Q: Up until 20 years ago, I donated blood regularly and had no problems doing that. At that same time, I was diagnosed with an acute case of idiopathic thrombocytopenia purpura. Well, I spent time in the hospital, was on prednisone, and a few mild episodes followed. At that time my hematologist advised that I should not give blood but that was a long time ago. Now when I see pleas for blood donors, I wonder if I can donate once again. I know it won’t bother me, but I don’t want to go through the donation process if they won’t use my blood based on the fact that I’ve had a blood disorder in the past.
Any stats you may be able to find on the chances I will have a recurrence of IPT would be appreciated. I am a 48-year-old female Caucasian. My only health issues have been gestational diabetes, high cholesterol for which I take a statin and back surgery seven years ago for a herniated disk.
A: ITP results from low platelet levels, the cells that help blood clot. The condition can lead to easy bleeding and bruising. Individuals of all ages can develop ITP. When it occurs in children, it is often following a viral infection, with the child most commonly recovering completely without treatment. However, when an adult develops ITP, the disorder may be chronic.
Symptoms may include spontaneous nosebleeds, purpura (excessive bruising), gums that bleed following hard brushing or dental work, blood in the stool, fatigue, and more. The treatment provided provided will depend on a person’s age, his or her platelet count, and symptoms that present. Serious cases may respond well to medication, while more extreme cases may require surgery.
While the exact cause for ITP isn’t fully known or understood, it is known to be a malfunction of the immune system that incorrectly attacks platelets. Antibodies are produced by our immune system. They attach to platelets and earmark them for destruction. The spleen recognizes those antibodies and removes the platelets from the system, resulting in a case of mistaken identity . A normal platelet count is commonly higher than 150,000 per microliter of circulating blood. The individual with ITP may have a count lower than 20,000 and when that number falls below 10,000, the risk of internal bleeding is elevated dramatically. In fact, an internal bleed is the greatest problem known – particularly when it occurs into the brain.

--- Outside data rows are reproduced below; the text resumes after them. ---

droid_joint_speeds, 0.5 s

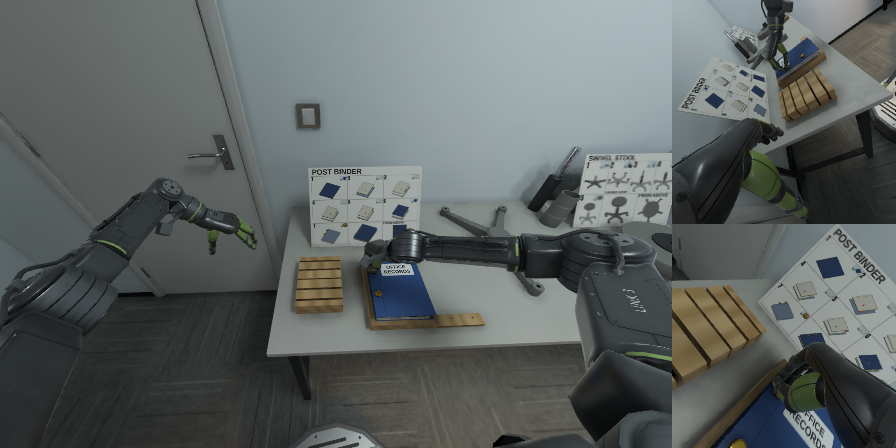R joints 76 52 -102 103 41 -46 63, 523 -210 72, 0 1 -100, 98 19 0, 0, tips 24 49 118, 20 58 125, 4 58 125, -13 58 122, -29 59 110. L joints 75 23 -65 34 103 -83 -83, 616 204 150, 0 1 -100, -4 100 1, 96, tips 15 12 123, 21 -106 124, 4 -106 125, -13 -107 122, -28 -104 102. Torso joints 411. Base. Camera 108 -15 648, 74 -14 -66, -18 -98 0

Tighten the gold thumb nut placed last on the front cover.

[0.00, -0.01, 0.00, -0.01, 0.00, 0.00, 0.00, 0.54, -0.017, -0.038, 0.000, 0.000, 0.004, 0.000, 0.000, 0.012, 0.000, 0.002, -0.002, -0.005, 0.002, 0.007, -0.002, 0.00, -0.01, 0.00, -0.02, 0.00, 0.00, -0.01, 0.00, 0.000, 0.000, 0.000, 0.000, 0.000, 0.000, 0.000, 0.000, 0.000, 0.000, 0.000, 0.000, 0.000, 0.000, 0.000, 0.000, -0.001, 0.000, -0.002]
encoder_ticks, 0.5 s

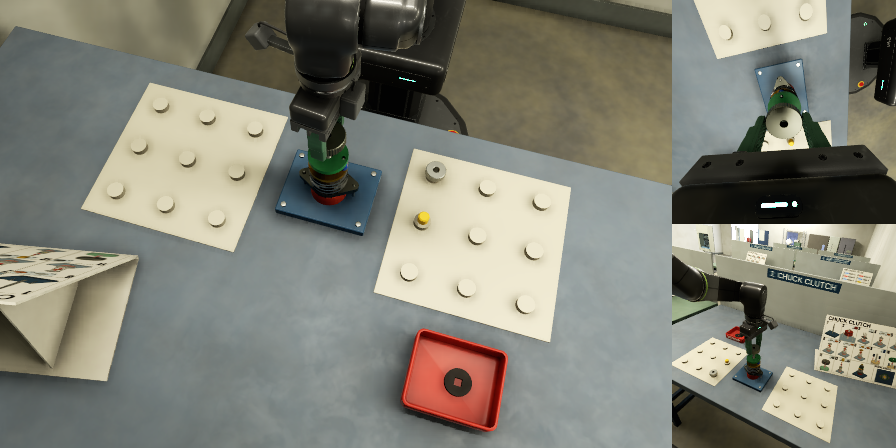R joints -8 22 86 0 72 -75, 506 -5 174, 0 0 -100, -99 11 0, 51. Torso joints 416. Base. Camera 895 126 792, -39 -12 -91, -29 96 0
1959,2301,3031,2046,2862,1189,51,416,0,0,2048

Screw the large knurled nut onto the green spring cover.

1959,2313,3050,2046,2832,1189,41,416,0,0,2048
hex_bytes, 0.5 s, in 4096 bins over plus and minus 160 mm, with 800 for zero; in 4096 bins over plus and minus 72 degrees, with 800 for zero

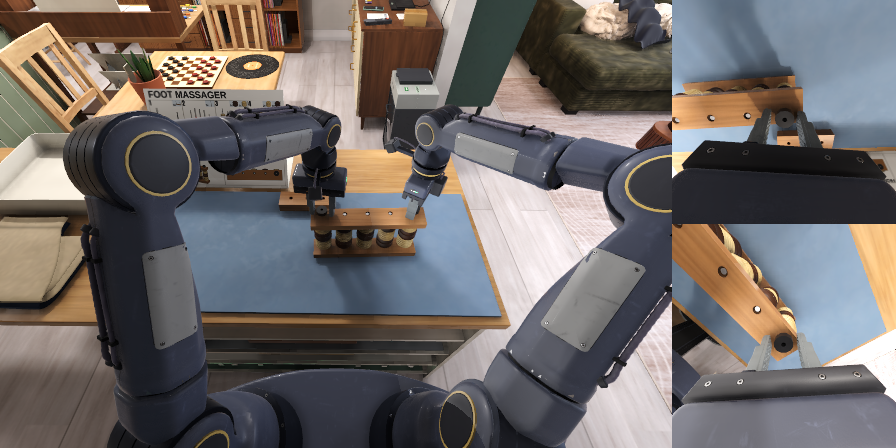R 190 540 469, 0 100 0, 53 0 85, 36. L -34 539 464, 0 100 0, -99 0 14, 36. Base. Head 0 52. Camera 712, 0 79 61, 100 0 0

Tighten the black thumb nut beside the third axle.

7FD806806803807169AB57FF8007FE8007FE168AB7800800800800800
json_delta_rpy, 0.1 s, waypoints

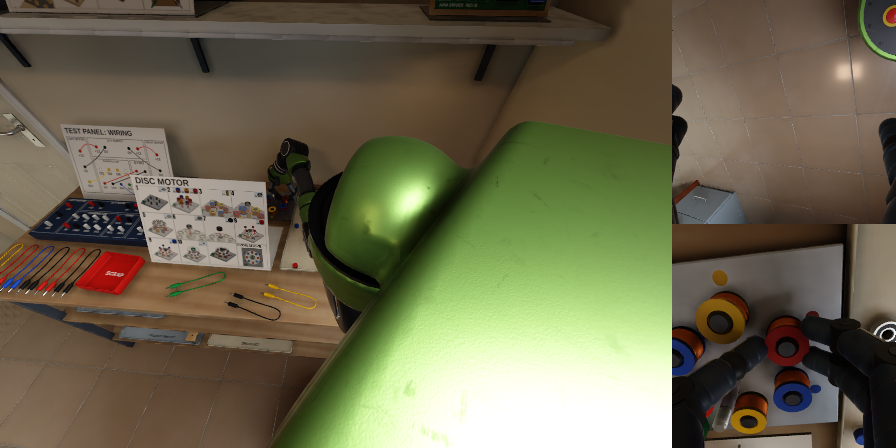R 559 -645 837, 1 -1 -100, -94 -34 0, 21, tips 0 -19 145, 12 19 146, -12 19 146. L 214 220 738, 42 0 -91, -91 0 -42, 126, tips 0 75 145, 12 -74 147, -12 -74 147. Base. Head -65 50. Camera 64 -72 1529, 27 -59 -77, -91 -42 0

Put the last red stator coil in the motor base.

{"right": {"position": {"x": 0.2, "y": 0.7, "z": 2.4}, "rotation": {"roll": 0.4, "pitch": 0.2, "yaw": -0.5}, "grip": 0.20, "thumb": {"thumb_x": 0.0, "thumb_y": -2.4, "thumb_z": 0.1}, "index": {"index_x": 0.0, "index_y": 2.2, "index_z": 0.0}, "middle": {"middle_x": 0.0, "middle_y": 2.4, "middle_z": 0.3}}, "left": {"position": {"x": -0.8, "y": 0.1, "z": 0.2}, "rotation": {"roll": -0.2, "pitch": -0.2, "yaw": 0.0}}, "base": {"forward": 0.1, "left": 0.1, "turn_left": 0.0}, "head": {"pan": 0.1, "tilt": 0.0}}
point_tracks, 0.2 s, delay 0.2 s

Depending on the severity of each case, medications such as corticosteroids should help raise the platelet count. Hopefully the first round will be effective, since the long-term use of steroids comes with its own set of issues. Other treatment might include intravenous immune globulin, thrombopoietin receptor agonists, biologic therapy and ultimately splenectomy which is removal of the spleen.
When it comes to blood donation, because it has been so many years and I am interpreting your platelet count is now normal, and because the problem is idiopathic, meaning there is likely no known cause for the occurrence, you may be able to donate. However, there are differing schools of thought on the subject. Sloan Kettering indicates an individual may donate if he or she had a history of ITP as a child (prior to the age of 11) with no residual effects. Another source, however, indicates you cannot because you may have antibodies that would effect other platelets in the recipient’s blood. I recommend you speak with the Red Cross center nearest you for clarification. Good luck.